All Korean male adults have to serve in the military in one form or another, unless they have severe mental or physical health conditions hindering them from effective service. I was unfortunately healthy enough to serve in the army and my 20-month-long service began in October 2017. In order to complete the mandatory service requirement, I had to take a temporary leave from the University and planned on returning to continue my undergraduate program for the Fall 2019 term. With the temporary leave, my I-20 — the immigration document required by the University — had to be cancelled; in order for me to return, I needed a new one. I called the International Center to ask some brief questions regarding the return process, including whether I needed to reapply for a new I-20 or F-1 student visa and if an override for class registration was required. I was told to either schedule a phone appointment with an advisor — for which the earliest date happened to be about three weeks later — or send an email about my inquiry. The latter was the natural choice, as I did not have the luxury of making international phone calls whenever I wanted while serving in the army. I sent an email to the International Center with these same questions, believing them to be simple enough for any staff member to answer. Five days later, I was surprised by a generic response to my email, but I still felt comfortable with the information and my reentry to the University.
According to the email, I did indeed need a new F-1 student visa. Without much external information or any similar past experience, I trusted the information handed to me by the official University institution that dealt with these kinds of issues. This was in November 2018, so I believed I needed a new visa until the summer before coming back, when I had an indescribable urge to double-check. I decided to call the Embassy of the United States in Seoul myself to ask if I had to be issued a new visa, and the answer was no. In fact, I only needed a new I-20. If I had followed the instructions given by the International Center, I would have wasted the $160 F-1 visa fee.
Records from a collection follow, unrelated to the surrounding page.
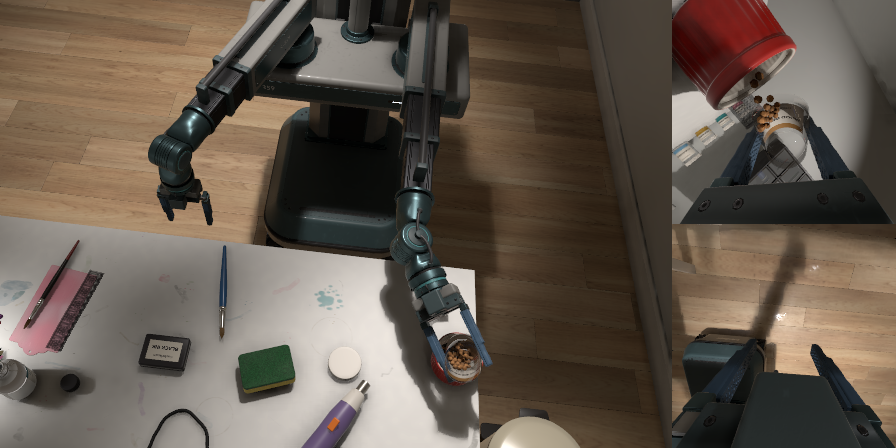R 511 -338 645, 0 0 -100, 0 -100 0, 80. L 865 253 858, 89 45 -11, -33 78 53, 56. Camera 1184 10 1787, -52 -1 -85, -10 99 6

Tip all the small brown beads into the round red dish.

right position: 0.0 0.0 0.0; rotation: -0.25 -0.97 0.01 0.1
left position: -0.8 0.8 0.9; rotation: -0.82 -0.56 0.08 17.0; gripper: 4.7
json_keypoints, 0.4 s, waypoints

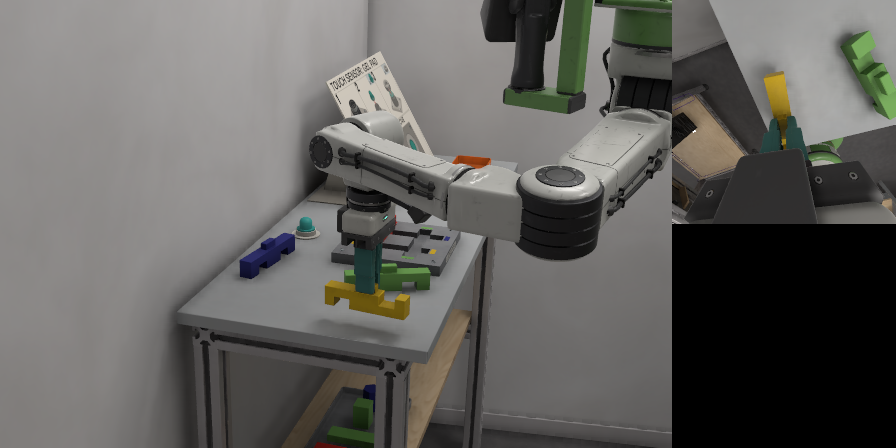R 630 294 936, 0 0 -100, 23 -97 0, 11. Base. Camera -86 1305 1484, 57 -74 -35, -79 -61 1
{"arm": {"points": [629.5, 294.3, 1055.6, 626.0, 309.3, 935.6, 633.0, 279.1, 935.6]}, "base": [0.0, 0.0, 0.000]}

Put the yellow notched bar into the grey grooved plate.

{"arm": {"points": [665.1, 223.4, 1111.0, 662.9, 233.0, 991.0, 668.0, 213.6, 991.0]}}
The international student fee is a more recent case of the University’s lack of clarity or consideration for international students. The University decided to add an international student fee of $500 per semester starting in Fall 2019. At the time of registration and tuition payment, I was filled with excitement about finally returning to Ann Arbor after two years and overlooked it. The $1,000 per school year fee came to my notice only recently, as the International Center updated information regarding the extra-tuitional charge. The center says the fee will “enable the university to maintain and enhance its campus-wide commitment to international student services, programming, and administration.” The Frequently Asked Questions section about the fee, from the Vice President for Communications for Public Affairs, provides more detail about it. However, the only overarching theme I could understand was that the University is charging international students due to declining state support. The first explanation for the purpose of the fee was “to address increased costs and expansion of services during a time of declining state appropriations support and pressures on the university’s finances.” According to former Provost Martin Philbert, the University is assessing such fees because it highly prioritizes providing sufficient services and infrastructure to the much-valued international students. However, while international students had to face extra fees, the University boasted the lowest in-state tuition increase in six years for Ann Arbor in the same article. The International Center does not provide much more information and clarity about the fee, at least on the surface.
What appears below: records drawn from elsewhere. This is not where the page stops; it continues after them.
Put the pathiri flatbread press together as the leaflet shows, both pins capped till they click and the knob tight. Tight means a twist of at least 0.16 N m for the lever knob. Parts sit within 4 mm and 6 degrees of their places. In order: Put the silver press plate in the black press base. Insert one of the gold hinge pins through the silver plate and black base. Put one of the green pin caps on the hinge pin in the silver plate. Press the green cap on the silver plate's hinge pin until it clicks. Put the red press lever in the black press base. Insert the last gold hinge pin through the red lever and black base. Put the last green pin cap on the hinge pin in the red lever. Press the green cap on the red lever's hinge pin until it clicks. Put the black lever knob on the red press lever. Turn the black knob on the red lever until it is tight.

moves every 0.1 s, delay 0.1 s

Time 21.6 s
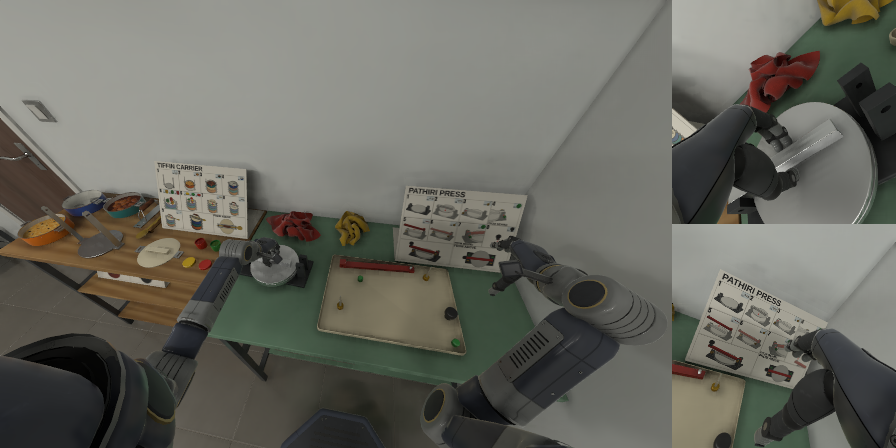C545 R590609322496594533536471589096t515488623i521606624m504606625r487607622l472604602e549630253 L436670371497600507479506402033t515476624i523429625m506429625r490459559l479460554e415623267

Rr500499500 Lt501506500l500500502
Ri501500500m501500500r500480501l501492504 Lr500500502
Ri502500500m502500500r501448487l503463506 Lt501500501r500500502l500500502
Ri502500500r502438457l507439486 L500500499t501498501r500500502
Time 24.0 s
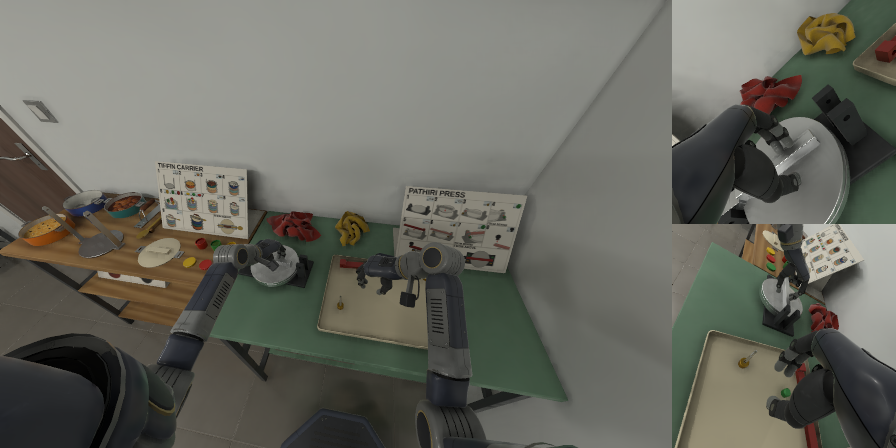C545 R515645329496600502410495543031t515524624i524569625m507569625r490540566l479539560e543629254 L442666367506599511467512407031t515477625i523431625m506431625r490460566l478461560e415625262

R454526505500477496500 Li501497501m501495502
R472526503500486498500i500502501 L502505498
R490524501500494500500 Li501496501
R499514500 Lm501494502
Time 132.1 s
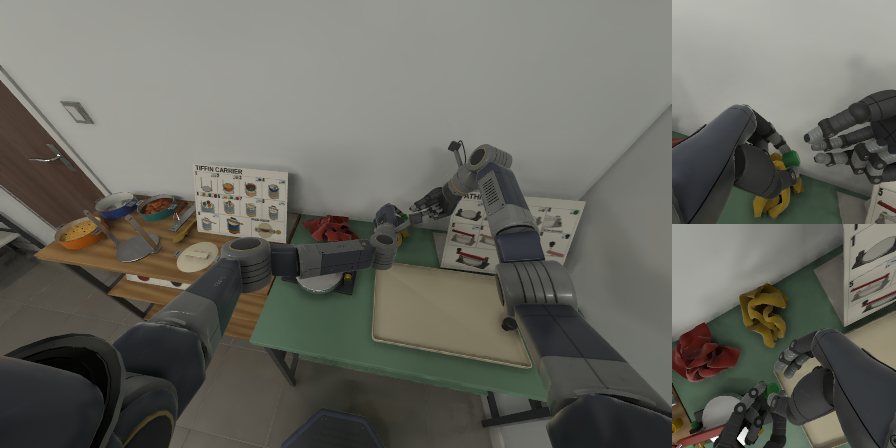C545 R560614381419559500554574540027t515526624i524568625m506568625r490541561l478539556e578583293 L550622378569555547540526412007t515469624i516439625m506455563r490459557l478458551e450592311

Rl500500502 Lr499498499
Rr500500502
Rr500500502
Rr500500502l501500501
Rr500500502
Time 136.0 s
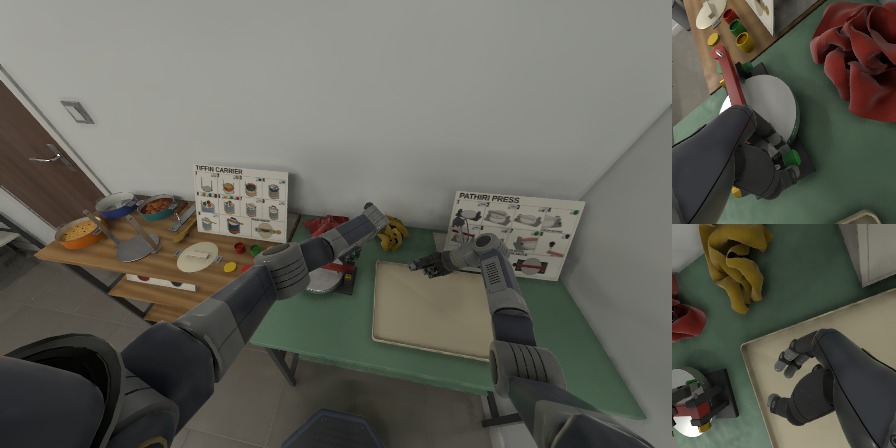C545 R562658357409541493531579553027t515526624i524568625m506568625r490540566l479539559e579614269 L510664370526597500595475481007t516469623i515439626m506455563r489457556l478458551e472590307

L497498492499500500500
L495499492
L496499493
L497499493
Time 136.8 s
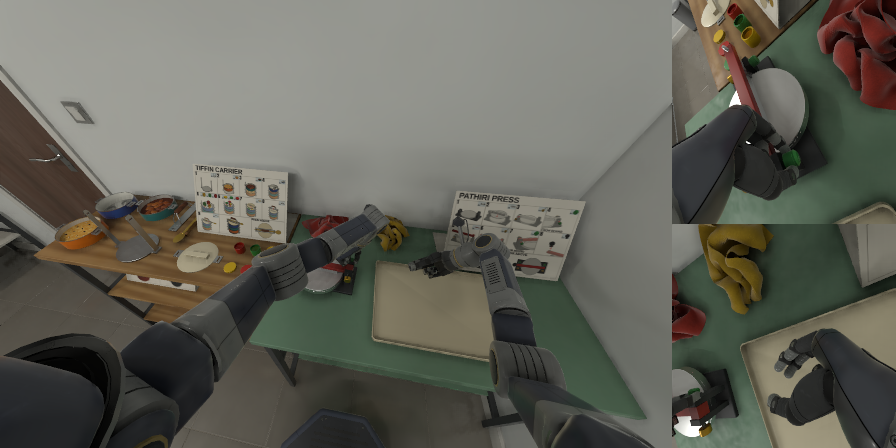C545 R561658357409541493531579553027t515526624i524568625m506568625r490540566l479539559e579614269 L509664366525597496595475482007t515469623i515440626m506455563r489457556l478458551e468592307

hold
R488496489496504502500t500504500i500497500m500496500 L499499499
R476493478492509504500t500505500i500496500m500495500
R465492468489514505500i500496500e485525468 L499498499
I am not filing a personal complaint towards the International Center about misleading information or the fee, but rather raising questions about the University’s attitude toward the international student community. Immigration documents and processes are highly important and sensitive information for us, as our legal entrance to the country depends on them. To have been misinformed about such an important matter far exceeds the possible monetary waste of $160. While it is clear the International Center provides a variety of events and resources, including advising, to international students, I cannot fully understand the imposition of an additional $500 fee per semester when the University tries its best to minimize the increase of in-state tuition.
Again, the University is a public institution that mainly serves the state of Michigan in various purposes, so I understand that its main focus is on students from Michigan. However, the University did not hold back in letting everyone know that they minimized the tuition increase for in-state students despite the overall increased costs being due to the decline of in-state support. The University’s decision to minimize the tuition of one group and increase that of another in a time of heightened operating cost does not align logically.
Even the most competent staff can make mistakes when dealing with complicated issues like immigration. It is only right that those who benefit from special services and certain accommodations pay for such provisions. All that being said, I am still left with one question: Does the University really care about us?